T-type calcium currents conducted by CaV3 channels are important in repetitively firing cells such as the specialized cardiomyocytes of the sino-atrial (SA) node in the heart and the reticular neurons and relay neurons in the thalamus (Perez-Reyes, 2003). Drugs that inhibit these calcium channels are in development for the treatment of cardiac arrhythmia, epilepsy, and chronic pain (Tringham et al., 2012; Bourinet et al., 2014; Zamponi et al., 2015).
Major advances in understanding the complex effects of these drugs on voltage-gated calcium channels have come from detailed electrophysiological studies, and the structural basis for their specific actions has been elucidated through X-ray crystallography and cryogenic electron microscopy (cryo-EM). In the sections below, I review the functional mechanisms for the actions of these drugs and neurotoxins, and then present recent work on the structures of their drug-receptor complexes on calcium channels.

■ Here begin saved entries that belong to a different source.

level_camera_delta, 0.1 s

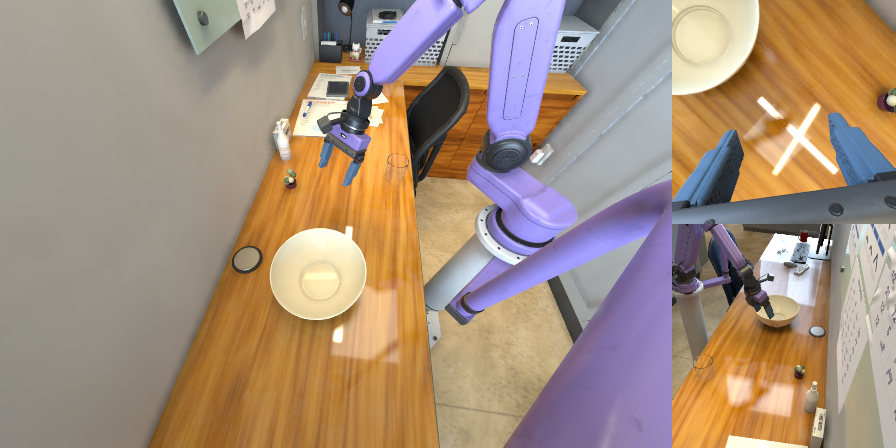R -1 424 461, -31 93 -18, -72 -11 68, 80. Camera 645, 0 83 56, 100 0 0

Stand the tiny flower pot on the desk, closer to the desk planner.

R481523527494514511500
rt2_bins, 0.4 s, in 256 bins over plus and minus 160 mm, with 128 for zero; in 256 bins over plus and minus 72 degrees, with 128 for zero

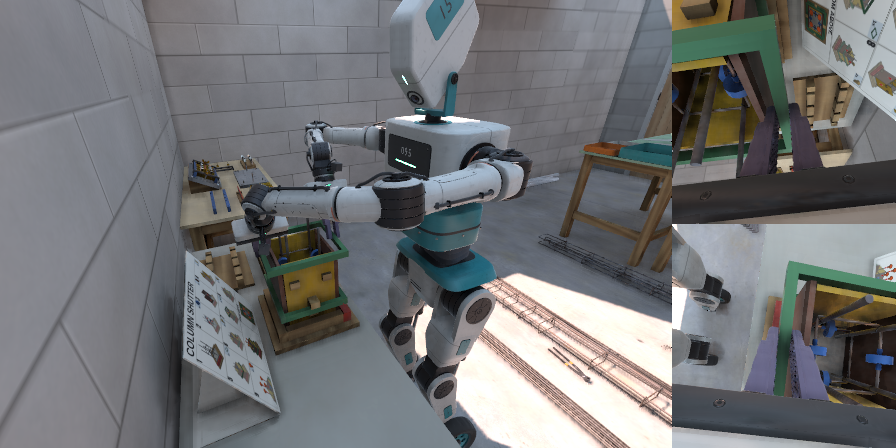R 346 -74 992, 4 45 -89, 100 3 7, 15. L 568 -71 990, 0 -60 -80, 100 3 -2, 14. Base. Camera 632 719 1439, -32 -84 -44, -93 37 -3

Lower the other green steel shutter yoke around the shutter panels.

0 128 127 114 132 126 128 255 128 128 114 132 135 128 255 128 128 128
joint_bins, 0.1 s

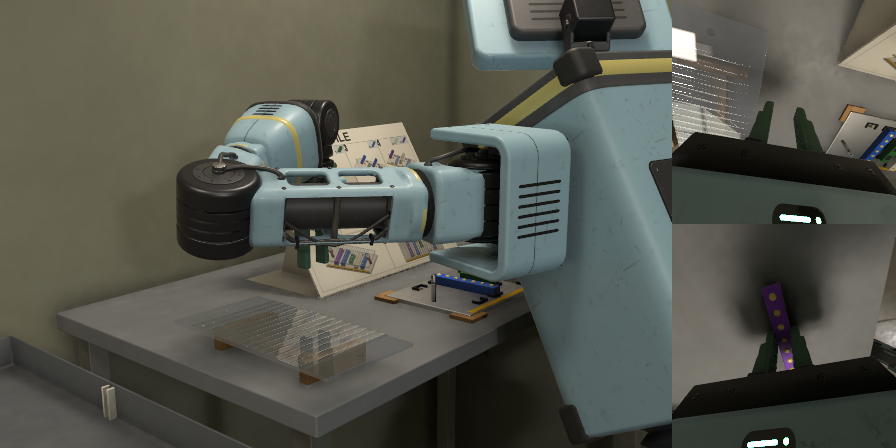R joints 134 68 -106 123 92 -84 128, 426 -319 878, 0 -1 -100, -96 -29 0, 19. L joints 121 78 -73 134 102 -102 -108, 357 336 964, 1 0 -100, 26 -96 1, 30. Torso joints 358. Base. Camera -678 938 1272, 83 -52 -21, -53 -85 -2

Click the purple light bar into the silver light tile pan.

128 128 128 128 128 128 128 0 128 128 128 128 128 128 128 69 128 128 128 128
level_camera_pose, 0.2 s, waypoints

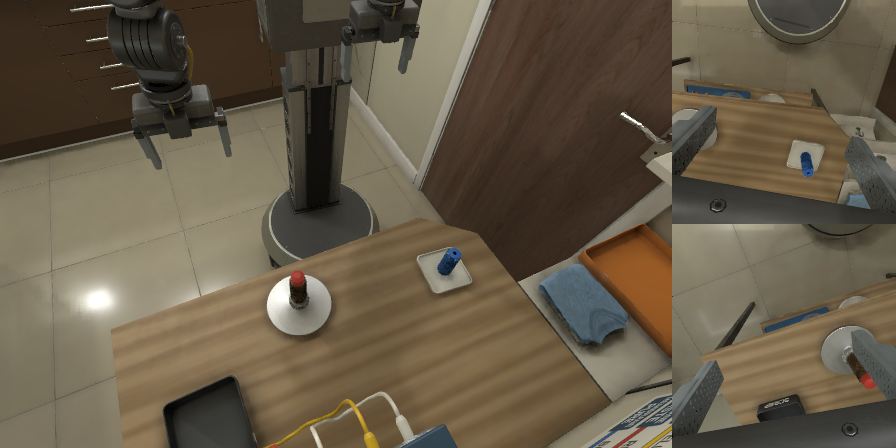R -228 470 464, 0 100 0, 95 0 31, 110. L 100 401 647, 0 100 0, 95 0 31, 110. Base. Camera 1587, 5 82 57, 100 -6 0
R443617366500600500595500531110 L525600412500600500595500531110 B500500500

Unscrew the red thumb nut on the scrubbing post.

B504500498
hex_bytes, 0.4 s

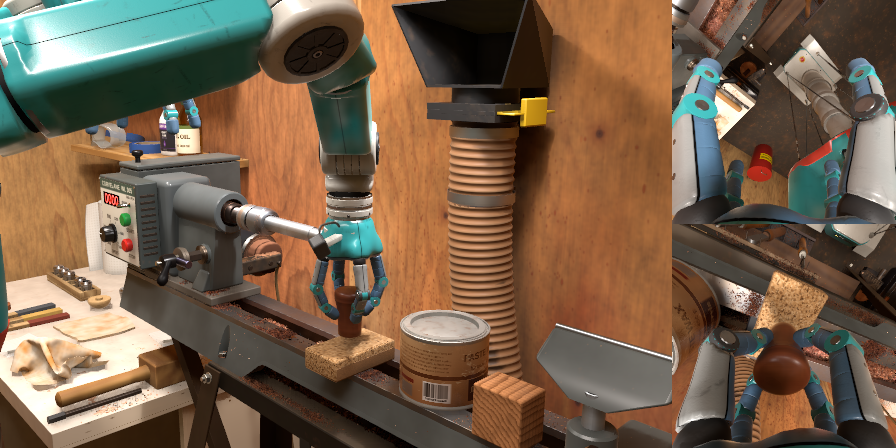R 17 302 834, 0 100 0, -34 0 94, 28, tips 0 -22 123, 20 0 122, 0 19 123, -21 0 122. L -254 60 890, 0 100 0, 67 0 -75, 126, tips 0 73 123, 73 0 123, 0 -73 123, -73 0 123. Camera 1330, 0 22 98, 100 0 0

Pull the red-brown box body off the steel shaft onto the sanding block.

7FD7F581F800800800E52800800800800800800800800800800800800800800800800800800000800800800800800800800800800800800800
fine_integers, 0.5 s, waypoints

State-Dependent Drug Block of CaV1 Channels
Among the classical voltage-gated calcium channel blockers, the phenylalkylamines and benzothiazepines are used primarily for cardiac arrhythmia (Triggle, 1999; Sampson & Kass, 2011; Godfraind, 2017). They have strongly frequency-dependent block, which enhances their action on calcium channels in rapidly firing injured cardiac myocytes that are responsible for arrhythmia relative to uninjured myocytes contracting at a normal rate (Hondeghem & Katzung, 1984). They are also effective in reducing the rate of rise of action potentials in the atrioventricular (AV) node. Therefore, they are effective in preventing re-entry of action potentials into the atria from the AV node and in slowing the conduction of action potentials from the atria to the ventricles via the AV node (Triggle, 1999; Sampson & Kass, 2011; Godfraind, 2017). In contrast, dihydropyridines are primarily used for hypertension and angina pectoris (Triggle, 1999; Godfraind, 2017). They have strongly voltage-dependent block, which is driven by high-affinity binding to voltage-dependent calcium channels in the inactivated state (Bean, 1984). They also bind with higher affinity to the isoform of CaV1.2 expressed in vascular smooth muscle (Welling et al., 1997). Therefore, through these two mechanisms, they preferentially inhibit calcium channels in continuously depolarized vascular smooth muscle cells that sustain contraction of blood vessels in hypertension and angina pectoris (Godfraind, 2017). State-dependent binding and action is essential for the clinical use of these calcium antagonist drugs.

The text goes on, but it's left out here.